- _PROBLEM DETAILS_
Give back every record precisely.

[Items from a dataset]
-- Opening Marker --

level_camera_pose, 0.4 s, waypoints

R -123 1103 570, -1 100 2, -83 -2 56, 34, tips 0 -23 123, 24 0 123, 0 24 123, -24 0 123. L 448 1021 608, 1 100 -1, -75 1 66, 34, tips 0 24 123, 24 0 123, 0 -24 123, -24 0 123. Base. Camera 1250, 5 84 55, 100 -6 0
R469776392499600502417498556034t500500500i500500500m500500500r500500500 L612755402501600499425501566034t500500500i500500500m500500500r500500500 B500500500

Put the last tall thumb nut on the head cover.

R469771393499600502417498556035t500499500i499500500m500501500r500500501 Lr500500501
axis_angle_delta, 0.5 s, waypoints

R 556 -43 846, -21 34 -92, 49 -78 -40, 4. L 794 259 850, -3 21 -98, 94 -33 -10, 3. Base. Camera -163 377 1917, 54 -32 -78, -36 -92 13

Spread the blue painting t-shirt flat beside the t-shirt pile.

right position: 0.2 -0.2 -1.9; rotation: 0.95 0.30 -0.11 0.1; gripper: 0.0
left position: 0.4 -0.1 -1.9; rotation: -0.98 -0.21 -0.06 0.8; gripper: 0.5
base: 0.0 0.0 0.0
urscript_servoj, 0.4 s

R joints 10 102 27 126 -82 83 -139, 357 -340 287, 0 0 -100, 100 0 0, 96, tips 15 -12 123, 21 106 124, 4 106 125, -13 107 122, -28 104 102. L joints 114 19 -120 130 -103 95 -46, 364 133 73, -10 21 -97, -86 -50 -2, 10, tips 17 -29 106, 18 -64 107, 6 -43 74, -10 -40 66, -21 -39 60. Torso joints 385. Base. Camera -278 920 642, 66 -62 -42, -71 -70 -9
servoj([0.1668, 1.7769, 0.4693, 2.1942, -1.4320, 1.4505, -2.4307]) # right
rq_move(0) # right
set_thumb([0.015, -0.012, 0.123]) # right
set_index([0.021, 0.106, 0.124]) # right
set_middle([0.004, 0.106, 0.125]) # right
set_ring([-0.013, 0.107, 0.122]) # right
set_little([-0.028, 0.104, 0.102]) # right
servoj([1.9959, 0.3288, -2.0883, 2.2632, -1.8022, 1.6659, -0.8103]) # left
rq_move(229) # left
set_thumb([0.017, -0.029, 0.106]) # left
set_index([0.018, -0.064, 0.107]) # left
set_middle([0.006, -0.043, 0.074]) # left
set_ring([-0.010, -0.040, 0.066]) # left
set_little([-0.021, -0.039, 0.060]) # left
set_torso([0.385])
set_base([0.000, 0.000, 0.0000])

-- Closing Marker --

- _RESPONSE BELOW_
level_camera_pose, 0.4 s, waypoints

R -123 1103 570, -1 100 2, -83 -2 56, 34, tips 0 -23 123, 24 0 123, 0 24 123, -24 0 123. L 448 1021 608, 1 100 -1, -75 1 66, 34, tips 0 24 123, 24 0 123, 0 -24 123, -24 0 123. Base. Camera 1250, 5 84 55, 100 -6 0
R469776392499600502417498556034t500500500i500500500m500500500r500500500 L612755402501600499425501566034t500500500i500500500m500500500r500500500 B500500500

Put the last tall thumb nut on the head cover.

R469771393499600502417498556035t500499500i499500500m500501500r500500501 Lr500500501
axis_angle_delta, 0.5 s, waypoints

R 556 -43 846, -21 34 -92, 49 -78 -40, 4. L 794 259 850, -3 21 -98, 94 -33 -10, 3. Base. Camera -163 377 1917, 54 -32 -78, -36 -92 13

Spread the blue painting t-shirt flat beside the t-shirt pile.

right position: 0.2 -0.2 -1.9; rotation: 0.95 0.30 -0.11 0.1; gripper: 0.0
left position: 0.4 -0.1 -1.9; rotation: -0.98 -0.21 -0.06 0.8; gripper: 0.5
base: 0.0 0.0 0.0
urscript_servoj, 0.4 s

R joints 10 102 27 126 -82 83 -139, 357 -340 287, 0 0 -100, 100 0 0, 96, tips 15 -12 123, 21 106 124, 4 106 125, -13 107 122, -28 104 102. L joints 114 19 -120 130 -103 95 -46, 364 133 73, -10 21 -97, -86 -50 -2, 10, tips 17 -29 106, 18 -64 107, 6 -43 74, -10 -40 66, -21 -39 60. Torso joints 385. Base. Camera -278 920 642, 66 -62 -42, -71 -70 -9
servoj([0.1668, 1.7769, 0.4693, 2.1942, -1.4320, 1.4505, -2.4307]) # right
rq_move(0) # right
set_thumb([0.015, -0.012, 0.123]) # right
set_index([0.021, 0.106, 0.124]) # right
set_middle([0.004, 0.106, 0.125]) # right
set_ring([-0.013, 0.107, 0.122]) # right
set_little([-0.028, 0.104, 0.102]) # right
servoj([1.9959, 0.3288, -2.0883, 2.2632, -1.8022, 1.6659, -0.8103]) # left
rq_move(229) # left
set_thumb([0.017, -0.029, 0.106]) # left
set_index([0.018, -0.064, 0.107]) # left
set_middle([0.006, -0.043, 0.074]) # left
set_ring([-0.010, -0.040, 0.066]) # left
set_little([-0.021, -0.039, 0.060]) # left
set_torso([0.385])
set_base([0.000, 0.000, 0.0000])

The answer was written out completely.